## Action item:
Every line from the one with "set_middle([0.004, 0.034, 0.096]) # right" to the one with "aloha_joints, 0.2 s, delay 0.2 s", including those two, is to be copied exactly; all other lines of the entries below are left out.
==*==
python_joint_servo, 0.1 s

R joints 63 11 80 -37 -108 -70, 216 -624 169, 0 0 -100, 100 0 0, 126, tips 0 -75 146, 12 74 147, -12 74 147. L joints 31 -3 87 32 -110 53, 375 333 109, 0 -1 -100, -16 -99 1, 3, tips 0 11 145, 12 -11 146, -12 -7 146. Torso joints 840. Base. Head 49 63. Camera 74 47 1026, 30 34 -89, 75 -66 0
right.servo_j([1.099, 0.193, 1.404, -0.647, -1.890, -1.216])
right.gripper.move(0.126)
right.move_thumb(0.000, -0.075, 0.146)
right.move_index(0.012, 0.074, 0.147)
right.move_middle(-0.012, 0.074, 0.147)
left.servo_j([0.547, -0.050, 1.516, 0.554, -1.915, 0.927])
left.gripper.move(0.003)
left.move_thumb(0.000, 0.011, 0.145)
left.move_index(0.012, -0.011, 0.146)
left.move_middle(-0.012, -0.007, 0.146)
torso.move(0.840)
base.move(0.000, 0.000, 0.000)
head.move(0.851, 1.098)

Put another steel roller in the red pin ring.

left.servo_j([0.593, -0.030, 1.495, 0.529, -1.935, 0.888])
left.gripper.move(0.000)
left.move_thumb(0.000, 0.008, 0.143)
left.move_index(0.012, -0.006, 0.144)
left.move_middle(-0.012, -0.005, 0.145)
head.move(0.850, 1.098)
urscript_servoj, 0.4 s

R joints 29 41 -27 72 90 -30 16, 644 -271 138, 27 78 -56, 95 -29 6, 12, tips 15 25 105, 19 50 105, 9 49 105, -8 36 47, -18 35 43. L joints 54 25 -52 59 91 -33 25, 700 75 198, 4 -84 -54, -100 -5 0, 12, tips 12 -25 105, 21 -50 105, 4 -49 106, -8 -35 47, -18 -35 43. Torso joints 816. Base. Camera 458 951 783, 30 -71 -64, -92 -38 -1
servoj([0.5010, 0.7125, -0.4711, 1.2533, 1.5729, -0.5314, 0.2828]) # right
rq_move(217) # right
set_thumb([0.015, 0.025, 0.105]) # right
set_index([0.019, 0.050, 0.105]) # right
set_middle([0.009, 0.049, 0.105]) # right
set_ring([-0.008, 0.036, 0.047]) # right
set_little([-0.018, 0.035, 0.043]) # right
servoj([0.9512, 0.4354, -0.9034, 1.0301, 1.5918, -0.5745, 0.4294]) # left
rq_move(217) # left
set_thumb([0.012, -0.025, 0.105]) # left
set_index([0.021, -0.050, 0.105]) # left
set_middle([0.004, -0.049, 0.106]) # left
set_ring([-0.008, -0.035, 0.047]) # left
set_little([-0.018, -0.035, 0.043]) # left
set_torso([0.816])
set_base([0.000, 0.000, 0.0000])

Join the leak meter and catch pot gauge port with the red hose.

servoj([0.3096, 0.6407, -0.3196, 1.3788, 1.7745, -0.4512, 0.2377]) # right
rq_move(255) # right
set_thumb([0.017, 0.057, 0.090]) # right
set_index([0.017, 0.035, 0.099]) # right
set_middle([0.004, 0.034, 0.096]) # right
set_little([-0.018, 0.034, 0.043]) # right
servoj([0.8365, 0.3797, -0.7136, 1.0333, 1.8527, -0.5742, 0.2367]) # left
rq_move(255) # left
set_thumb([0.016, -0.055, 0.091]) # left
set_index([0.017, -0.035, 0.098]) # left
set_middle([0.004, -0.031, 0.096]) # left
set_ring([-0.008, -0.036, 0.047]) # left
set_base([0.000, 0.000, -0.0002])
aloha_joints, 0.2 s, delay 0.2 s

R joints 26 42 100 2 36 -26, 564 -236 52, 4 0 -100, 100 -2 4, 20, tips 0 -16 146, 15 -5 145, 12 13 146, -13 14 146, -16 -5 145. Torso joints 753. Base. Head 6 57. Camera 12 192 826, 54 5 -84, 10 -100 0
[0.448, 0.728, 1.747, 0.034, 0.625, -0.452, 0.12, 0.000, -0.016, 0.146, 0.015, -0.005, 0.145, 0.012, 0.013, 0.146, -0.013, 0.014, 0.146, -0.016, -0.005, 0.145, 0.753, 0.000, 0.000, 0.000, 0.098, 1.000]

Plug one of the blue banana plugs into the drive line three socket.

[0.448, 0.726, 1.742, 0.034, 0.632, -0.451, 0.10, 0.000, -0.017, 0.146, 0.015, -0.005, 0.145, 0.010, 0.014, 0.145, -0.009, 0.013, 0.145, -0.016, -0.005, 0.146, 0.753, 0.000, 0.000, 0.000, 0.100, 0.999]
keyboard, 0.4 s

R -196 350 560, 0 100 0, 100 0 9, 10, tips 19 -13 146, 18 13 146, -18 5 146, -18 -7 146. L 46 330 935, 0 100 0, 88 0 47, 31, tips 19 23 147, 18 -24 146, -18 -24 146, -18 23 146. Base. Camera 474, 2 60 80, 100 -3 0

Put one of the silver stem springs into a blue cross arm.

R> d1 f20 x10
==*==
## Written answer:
set_middle([0.004, 0.034, 0.096]) # right
set_little([-0.018, 0.034, 0.043]) # right
servoj([0.8365, 0.3797, -0.7136, 1.0333, 1.8527, -0.5742, 0.2367]) # left
rq_move(255) # left
set_thumb([0.016, -0.055, 0.091]) # left
set_index([0.017, -0.035, 0.098]) # left
set_middle([0.004, -0.031, 0.096]) # left
set_ring([-0.008, -0.036, 0.047]) # left
set_base([0.000, 0.000, -0.0002])
aloha_joints, 0.2 s, delay 0.2 s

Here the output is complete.